I would suggest that you open a service request with VMware if you want to make sure some action is taken on this by VMware. This forum is not connected to VMware technical support or development engineers. Posting a bug report here does not guarantee that VMware will see it or act on it. VMware employees do not regularly monitor this forum and if they do it's on their own time.

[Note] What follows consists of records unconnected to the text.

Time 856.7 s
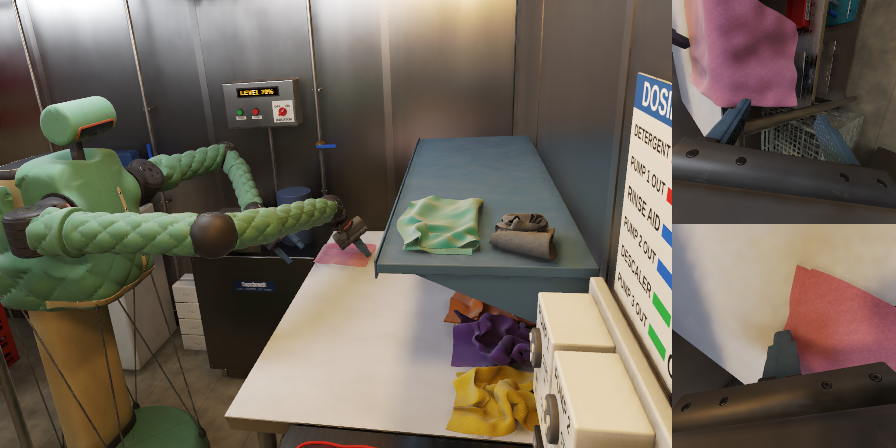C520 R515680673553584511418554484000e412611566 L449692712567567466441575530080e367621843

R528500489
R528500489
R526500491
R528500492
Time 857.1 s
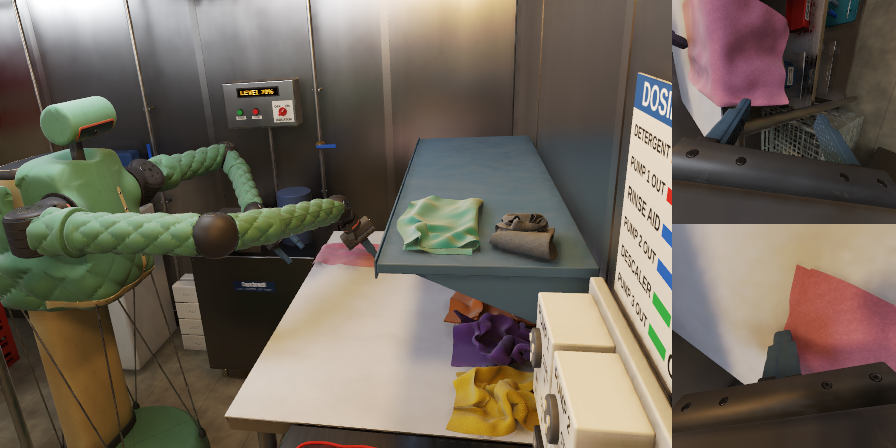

Thanks for letting me know. Interesting, I posted this bug here because I saw https://www.vmware.com/support/policies/defect.html . Do I need something special (e.g. active support agreement) to open a service request? When I am trying to post a service request I do not see anything under "Supported Products".
If you don't have a service contract, you can purchase per-incident support from the VMware Online Store. That's essential a "credit" or "voucher" for you to open a service request. Opening a service request online should then ask you for the "serial number" or something of that ilk that represents the per-incident support that you purchased in the store.
If you were within 30 days of purchasing a new or upgrade license, they have complimentary support to open a support request. The bad thing about that is that most folks don't find things that need attention until after that 30 days are up.